The 1st stage looks familiar, except we don't worry about being the root user for the build step. We name this stage builder using AS {name} after the FROM instruction.

The 2nd stage uses another FROM instruction, and we specify that we COPY from the builder stage: --from=builder. We grab all the rendered HTML and move it to the Nginx HTML folder to be served by the file server.

We just took advantage of the R build environment to render the document, and we ended up with a minimal-sized image (24.3MB) with the static content inside.

Build and run:

docker build -f Dockerfile.static -t psolymos/rmd:static .

docker run -p 8080:80 psolymos/rmd:static

Multi-stage build with the OpenFaaS Watchdog

Another option is to use the static mode of the of-watchdog from the OpenFaaS project.

The of-watchdog implements a HTTP server listening on port 8080, and acts as a reverse proxy for running functions and microservices. It can be used independently, or as the entrypoint for a container with OpenFaaS.

The 3-stage Dockerfile looks like this, including the watchdog stage that we copy the Go binary from:

FROM eddelbuettel/r2u:20.04 AS builder
RUN apt-get update && apt-get install -y --no-install-recommends \
    pandoc \
    && rm -rf /var/lib/apt/lists/*
RUN install.r shiny rmarkdown flexdashboard dplyr
WORKDIR /root
COPY runtime-static .
RUN R -e "rmarkdown::render('index.Rmd', output_dir = 'output')"

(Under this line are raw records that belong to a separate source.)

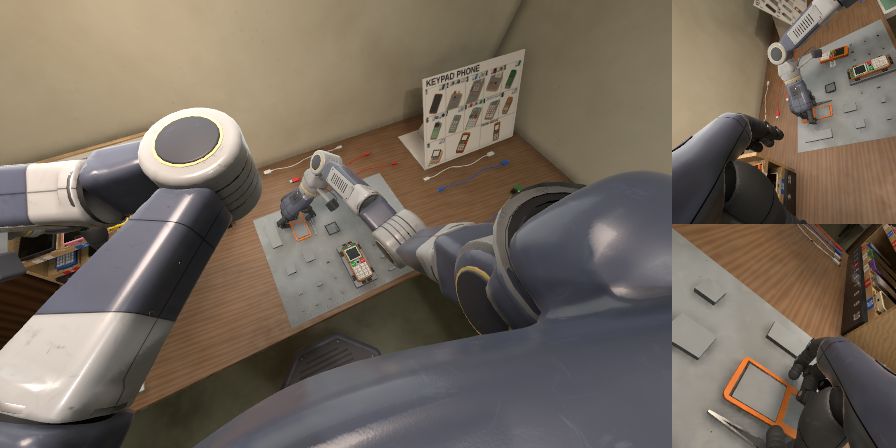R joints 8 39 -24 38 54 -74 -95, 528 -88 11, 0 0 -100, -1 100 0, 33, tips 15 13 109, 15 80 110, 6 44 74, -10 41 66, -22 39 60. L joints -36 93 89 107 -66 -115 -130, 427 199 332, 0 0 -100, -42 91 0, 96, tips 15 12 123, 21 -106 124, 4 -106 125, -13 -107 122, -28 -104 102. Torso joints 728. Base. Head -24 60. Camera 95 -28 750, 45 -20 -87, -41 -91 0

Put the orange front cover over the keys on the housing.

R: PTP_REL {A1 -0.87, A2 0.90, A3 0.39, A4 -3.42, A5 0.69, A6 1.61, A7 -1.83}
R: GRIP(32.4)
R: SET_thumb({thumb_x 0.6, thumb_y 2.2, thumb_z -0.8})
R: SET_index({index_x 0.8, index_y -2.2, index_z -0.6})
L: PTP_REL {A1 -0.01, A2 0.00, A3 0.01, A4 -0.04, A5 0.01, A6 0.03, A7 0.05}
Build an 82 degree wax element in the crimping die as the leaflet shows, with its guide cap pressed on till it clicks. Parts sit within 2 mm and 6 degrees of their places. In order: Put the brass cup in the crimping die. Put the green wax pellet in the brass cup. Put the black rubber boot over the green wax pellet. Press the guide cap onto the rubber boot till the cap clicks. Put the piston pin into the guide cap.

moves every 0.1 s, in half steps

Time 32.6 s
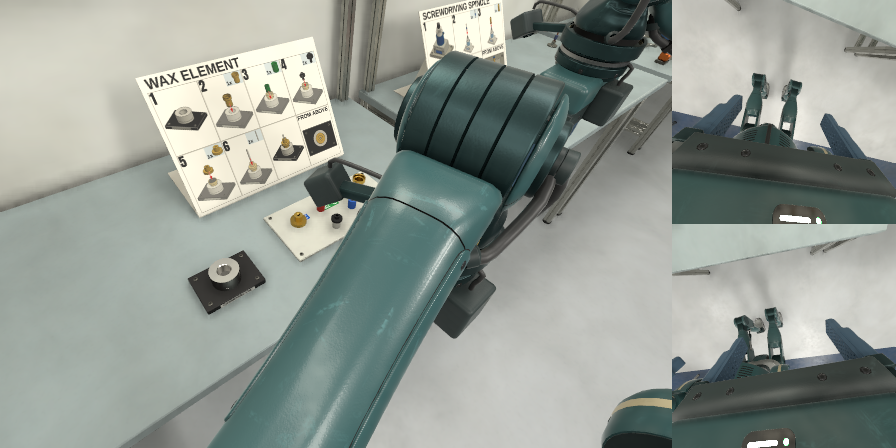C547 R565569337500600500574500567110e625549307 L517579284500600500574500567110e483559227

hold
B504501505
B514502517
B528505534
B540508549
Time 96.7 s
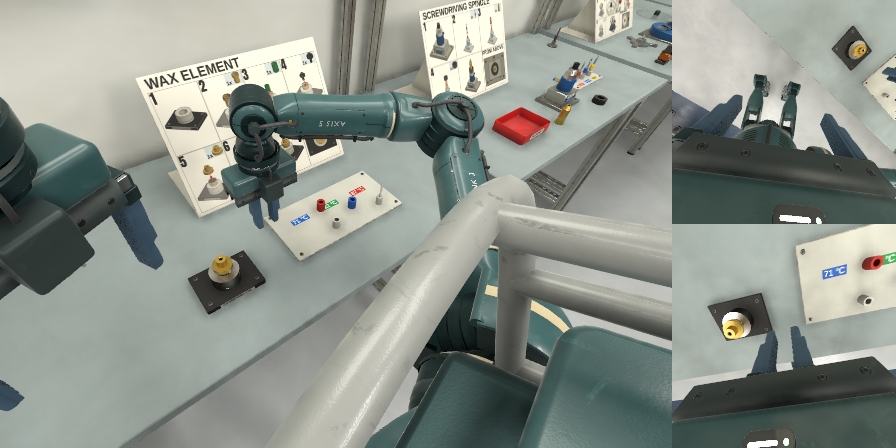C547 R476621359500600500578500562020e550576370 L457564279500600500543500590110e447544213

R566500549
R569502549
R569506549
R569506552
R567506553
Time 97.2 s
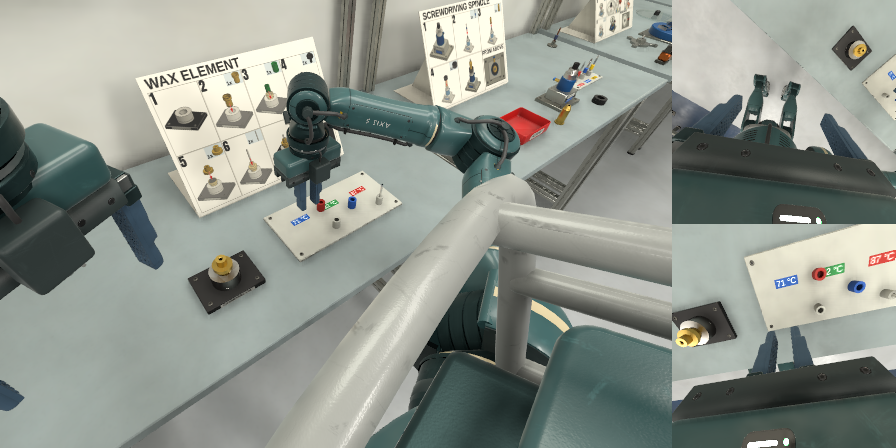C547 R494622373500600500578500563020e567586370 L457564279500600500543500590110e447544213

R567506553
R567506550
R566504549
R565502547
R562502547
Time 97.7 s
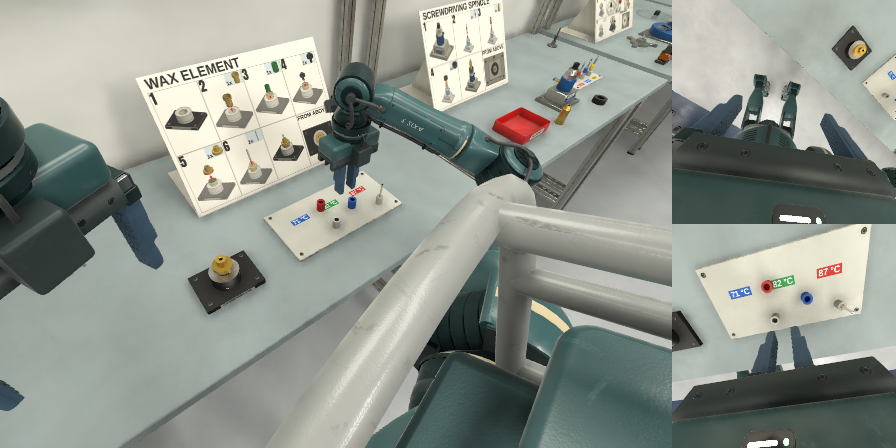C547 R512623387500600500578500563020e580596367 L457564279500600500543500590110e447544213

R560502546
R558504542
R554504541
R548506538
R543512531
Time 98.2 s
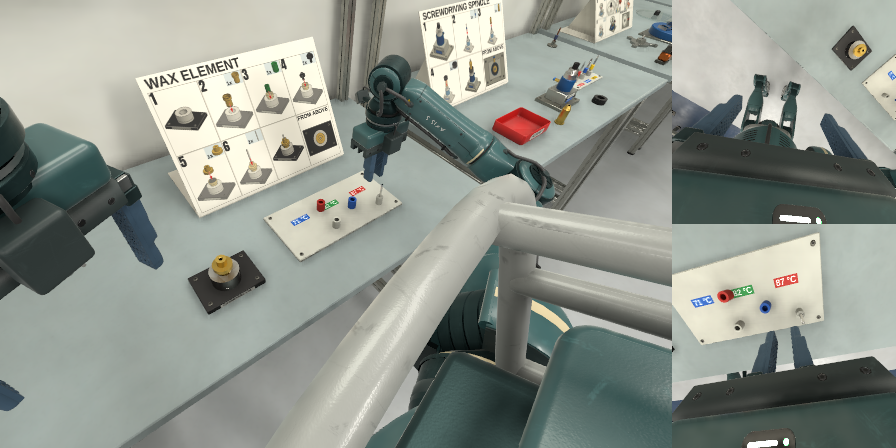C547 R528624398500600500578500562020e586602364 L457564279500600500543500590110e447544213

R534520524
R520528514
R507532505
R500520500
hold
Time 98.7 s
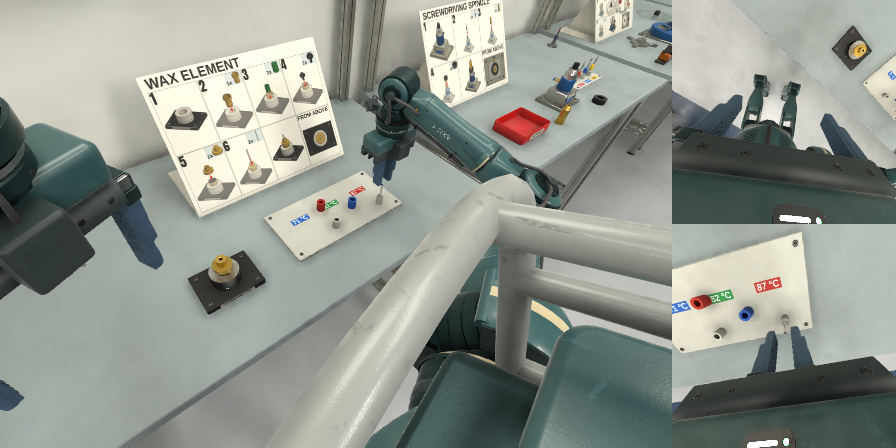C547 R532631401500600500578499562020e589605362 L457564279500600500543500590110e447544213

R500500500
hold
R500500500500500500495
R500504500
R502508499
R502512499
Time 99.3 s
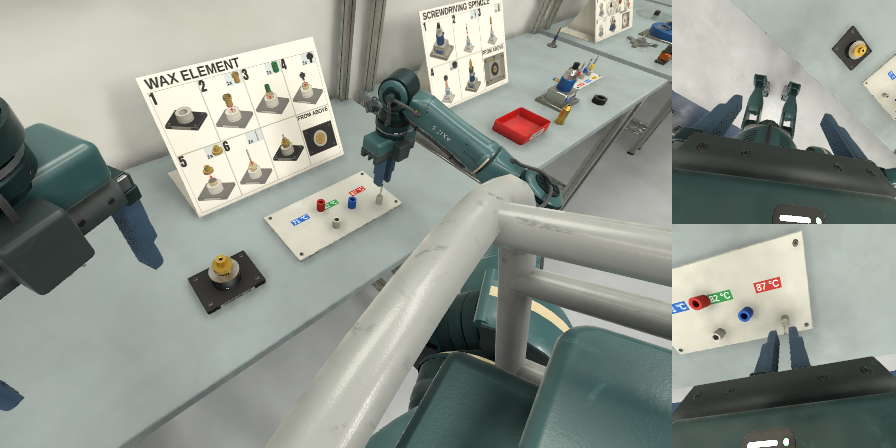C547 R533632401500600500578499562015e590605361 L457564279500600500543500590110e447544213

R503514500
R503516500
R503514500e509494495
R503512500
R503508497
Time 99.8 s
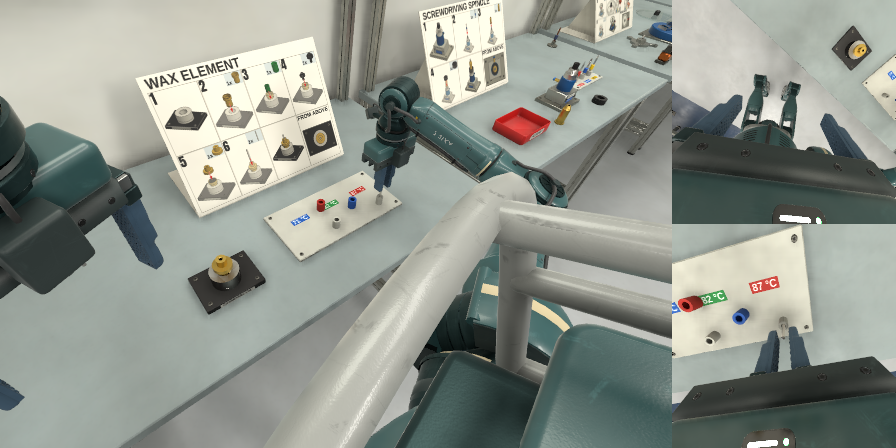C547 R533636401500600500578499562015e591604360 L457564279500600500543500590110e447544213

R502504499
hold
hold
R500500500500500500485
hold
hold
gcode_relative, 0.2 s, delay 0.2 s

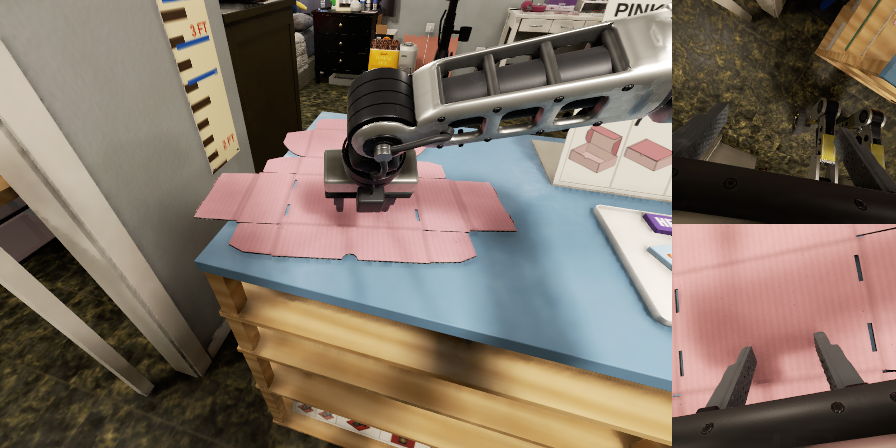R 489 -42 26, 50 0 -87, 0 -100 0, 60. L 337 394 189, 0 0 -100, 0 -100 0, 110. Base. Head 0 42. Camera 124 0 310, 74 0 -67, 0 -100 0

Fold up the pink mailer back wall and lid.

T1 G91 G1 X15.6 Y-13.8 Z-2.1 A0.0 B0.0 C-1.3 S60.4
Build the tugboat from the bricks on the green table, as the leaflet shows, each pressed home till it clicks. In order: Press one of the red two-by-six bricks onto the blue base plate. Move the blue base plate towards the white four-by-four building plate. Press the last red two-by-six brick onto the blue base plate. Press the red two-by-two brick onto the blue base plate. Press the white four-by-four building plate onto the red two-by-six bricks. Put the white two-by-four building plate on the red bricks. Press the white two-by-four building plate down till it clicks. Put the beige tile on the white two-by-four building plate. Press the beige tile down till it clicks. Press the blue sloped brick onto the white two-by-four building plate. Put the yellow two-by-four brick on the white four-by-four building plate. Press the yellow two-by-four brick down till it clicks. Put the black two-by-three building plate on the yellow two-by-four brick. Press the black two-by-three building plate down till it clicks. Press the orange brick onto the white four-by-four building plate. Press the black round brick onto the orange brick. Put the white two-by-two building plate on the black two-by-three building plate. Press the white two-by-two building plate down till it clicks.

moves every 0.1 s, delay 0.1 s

FROM ghcr.io/openfaas/of-watchdog:0.9.6 AS watchdog

FROM alpine:latest
RUN mkdir /app
COPY --from=builder /root/output /app
COPY --from=watchdog /fwatchdog .
ENV mode="static"
ENV static_path="/app"
HEALTHCHECK --interval=3s CMD [ -e /tmp/.lock ] || exit 1
CMD ["./fwatchdog"]

The last few lines are telling the of-watchdog where to serve the static files (there are other modes for dynamic/streaming data types).

Build and run the image:

docker build -f Dockerfile.static2 -t psolymos/rmd:static2 .

docker run -p 8080:8080 psolymos/rmd:static

This final image size is now down to 14.9MB. Besides the smaller size, the of-watchdog also exposes a few Prometheus metrics out of the box that can be handy for monitoring.

If you want to learn more about the of-watchdog and the OpenFaaS project, check out Alex Ellis's book Serverless for Everyone Else and the R templates for OpenFaaS.

Conclusions

The Shiny and the pre-rendered Shinyrmd runtimes for R Markdown make it possible to write interactive documents that users can interact with. This is a great way to get started with reactive programming for folks who are already familiar with R Markdown.

We can treat such interactive documents similarly to Shiny apps and deploy them using Docker containers. When it comes to static R Markdown documents, there is nothing that can prevent us from serving these from containers. We learned how to minify the Docker image using multi-stage builds.